Entre la guerra y la revolución

Primera parte

La Segunda Guerra Mundial (1929-1945) cambió la historia de la humanidad y de los conflictos bélicos. Entre 55 y 70 millones de muertos, según la cifra que se tome, la mayoría civiles víctimas de los crímenes más aberrantes. Una tragedia sin precedentes que sacudió cada rincón del planeta, en especial Europa y el oriente asiático. Una guerra total que se libró tanto en los frentes como en las retaguardias, donde las poblaciones civiles ocuparon el centro de la escena, tanto como blancos de una violencia planificada (bombardeos, trabajos forzosos, desarraigos, hambrunas, genocidios) como en el reclutamiento masivo, la militarización de la industria, la agitación y propaganda política.


Para Trotsky, la construcción de la Cuarta Internacional y un programa revolucionario eran imprescindibles frente a un capitalismo “agónico”, que ya no podía ofrecer más que un desenlace trágico a la humanidad. Junto con esto, la convicción de que era posible el desencadenamiento de un proceso revolucionario mundial aún más importante que el que había alumbrado el final de la Primera Guerra con la Revolución de Octubre. Esa caracterización orientó tanto la fundación de la Cuarta Internacional como las resoluciones de la Conferencia de Emergencia, reunida en mayo de 1940, a pocos meses de comenzada la guerra y en pleno triunfo de la ofensiva nazi y la blitzkrieg (“guerra relámpago”).

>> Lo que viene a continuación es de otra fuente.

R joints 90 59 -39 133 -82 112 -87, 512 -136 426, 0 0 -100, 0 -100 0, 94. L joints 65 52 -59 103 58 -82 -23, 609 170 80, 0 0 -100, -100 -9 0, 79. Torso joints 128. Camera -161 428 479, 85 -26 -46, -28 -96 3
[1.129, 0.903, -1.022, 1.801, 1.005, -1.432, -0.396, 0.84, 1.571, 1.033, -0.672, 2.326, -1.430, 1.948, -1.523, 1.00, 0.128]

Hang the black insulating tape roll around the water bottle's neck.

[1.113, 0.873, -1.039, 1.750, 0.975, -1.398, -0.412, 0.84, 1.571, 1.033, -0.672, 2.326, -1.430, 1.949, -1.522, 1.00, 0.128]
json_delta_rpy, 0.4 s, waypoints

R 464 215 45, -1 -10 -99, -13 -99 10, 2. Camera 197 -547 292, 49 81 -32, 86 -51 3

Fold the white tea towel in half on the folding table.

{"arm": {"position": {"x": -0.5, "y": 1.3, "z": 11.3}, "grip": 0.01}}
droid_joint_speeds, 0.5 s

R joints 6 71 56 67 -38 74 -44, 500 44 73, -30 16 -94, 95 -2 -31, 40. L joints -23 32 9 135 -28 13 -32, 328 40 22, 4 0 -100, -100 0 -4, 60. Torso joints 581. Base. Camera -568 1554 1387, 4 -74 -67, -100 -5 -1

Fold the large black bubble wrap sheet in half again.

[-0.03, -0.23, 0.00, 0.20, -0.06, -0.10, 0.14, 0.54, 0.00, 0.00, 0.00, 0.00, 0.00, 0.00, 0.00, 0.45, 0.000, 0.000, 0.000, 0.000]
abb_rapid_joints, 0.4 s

Entre 1943 y 1947, el mundo fue sacudido en una intervención de masas sin precedentes en el corazón europeo, pero también en las colonias y semicolonias.


Decapitar la Cuarta Internacional


El 20 de agosto de 1940, luego de varios frustrados intentos, un agente stalinista asesinó León Trotsky en México. Como señalan varias memorias y publicaciones de agentes de la policía secreta stalinista, el sentido profundo del asesinato de Trotsky era “decapitar” la Cuarta Internacional y, con ella, la perspectiva de la revolución socialista en el contexto del “pacto de no agresión” entre Hitler y Stalin.


La militancia trotskista sufrió una fuerte represión -por parte de fascistas, stalinistas y demócratas- durante toda la guerra. Dirigentes y activistas trotskistas fueron encarcelados en Estados Unidos, Inglaterra, Palestina, Indochina, la India, Ceilán y hasta en la neutral Suiza. En China fueron perseguidos y asesinados, tanto por parte de los ocupantes japoneses como de los nacionalistas y el stalinismo.


Los nazis asesinaron a los alemanes Paul Widelin y Werner Scholem, y diezmado su sección; a los austríacos José Jakobovic y Franz Kascha; al ex secretario general del PC griego, Pantelis Pouliopoulos; a casi cuarenta trotskistas franceses (entre ellos, al secretario del POI, Marcel Hic, al responsable militar del PCI Henri Molinier y a otros dirigentes); al joven dirigente belga y miembro del Secretariado Europeo, Abraham León; a Henryk Sneevliet y a toda la dirección del RSAP holandés, cercanos a la Cuarta, y a León Lesoil, antiguo miembro del Comité Central del PC belga, entre muchos otros.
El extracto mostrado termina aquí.